En outre, l’armée a gardé le silence sur les préparatifs de l’attaque de dimanche et des attaques violentes précédentes menées par leurs protégés fascistes. La prise d’assaut des bâtiments gouvernementaux a commencé et a été organisée aux portes du quartier général de l’armée à Brasilia, une zone restreinte où les généraux ont autorisé les fascistes à rester.

Le fait que l’armée ait jusqu’à présent collaboré aux actions entreprises par le gouvernement de Lula ne contredit pas sa position antérieure et ne représente pas un tournant politique.

En fait, aucun des acteurs politiques directement engagés dans la formation d’un mouvement fasciste au Brésil n’a revendiqué les attaques de dimanche. Bolsonaro et les membres de son Parti libéral (PL), le gouverneur et le secrétaire à la sécurité de Brasilia, les militaires fascistes, ont tous qualifié l’action d’aberration.

Ces forces politiques voudraient faire croire que 5.000 «terroristes» ont surgi à Brasilia et ont spontanément envahi le siège du gouvernement. Mais il est évident que les organisateurs de l’assaut fasciste à Brasilia sont profondément enracinés dans l’État, et surtout dans l’armée.

L’attaque du 8 janvier ne représente pas une défaite pour ces forces. Au contraire, leur «collaboration» avec le gouvernement du PT pour faire face à cette crise ne fera que leur donner plus d’espace au sein du gouvernement, leur permettant de le pousser toujours plus à droite, tout en préparant son renversement.

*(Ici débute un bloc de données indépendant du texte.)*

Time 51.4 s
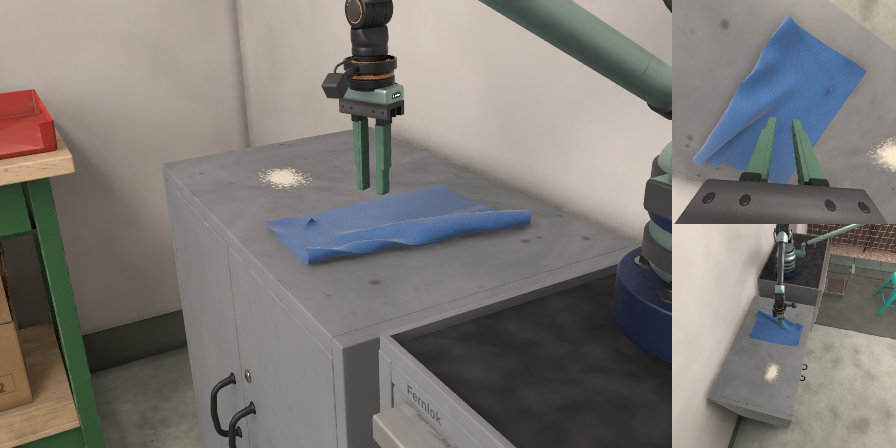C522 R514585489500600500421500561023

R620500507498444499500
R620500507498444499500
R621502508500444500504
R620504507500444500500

Comment expliquer alors la collaboration directe du PT pour couvrir les responsables et son empressement à déclarer faussement la situation résolue?

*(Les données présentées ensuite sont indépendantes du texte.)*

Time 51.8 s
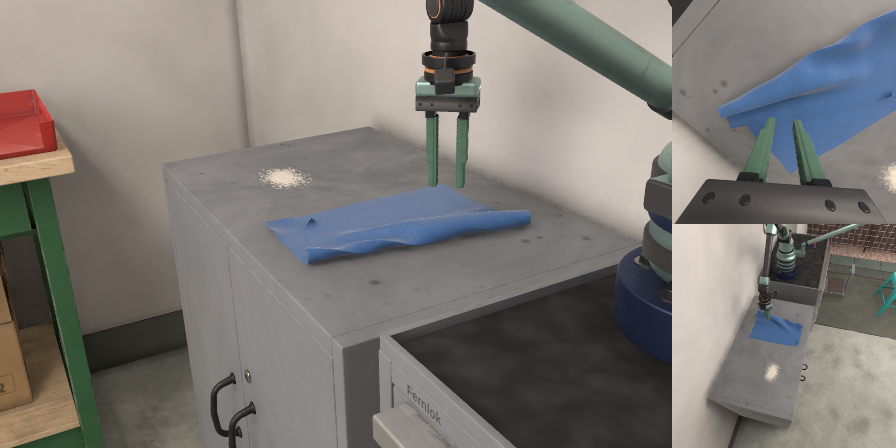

En tant que représentant du capitalisme, la classe dirigeante brésilienne a réhabilité et ramené le PT au pouvoir dans des conditions politiques et sociales explosives. Ces dernières années ont vu l’éruption de l’inégalité sociale et de la misère, des morts en masse causées par les politiques procapitalistes en réponse au COVID-19, et la stagnation économique au milieu d’un environnement économique mondial de plus en plus marqué par la guerre.

Ces conditions préparent une explosion incontrôlable de la lutte des classes au Brésil. Le développement d’un mouvement fasciste et de toute forme de réaction politique est la réponse de la classe dirigeante à ces conditions objectives.

Le PT, soutenu par ses alliés de la pseudogauche de la classe moyenne, joue un rôle instrumental dans cette réaction bourgeoise. En s’efforçant de dissimuler l’ampleur de la crise de l’État capitaliste, en entretenant des illusions sur son caractère démocratique et en utilisant son appareil syndical pour réprimer les luttes de la classe ouvrière, le PT ouvre la voie ainsi au développement des forces fascistes et crée les conditions d’un coup d’État.

La classe ouvrière internationale doit considérer l’action des fascistes à Brasilia comme l’avertissement le plus sérieux. Face à l’éruption volcanique des contradictions du capitalisme, la classe dirigeante internationale fomente des mouvements fascistes.

L’établissement de dictatures fascistes, même dans les principaux pays capitalistes, ne doit pas être vu comme une possibilité lointaine. Tout comme le danger d’une guerre nucléaire d’anéantissement, cette menace est absolument réelle. Elle ne peut être affrontée que par le développement d’un mouvement de la classe ouvrière visant à prendre le pouvoir politique, sur la base d’un programme socialiste, au Brésil et dans le monde entier.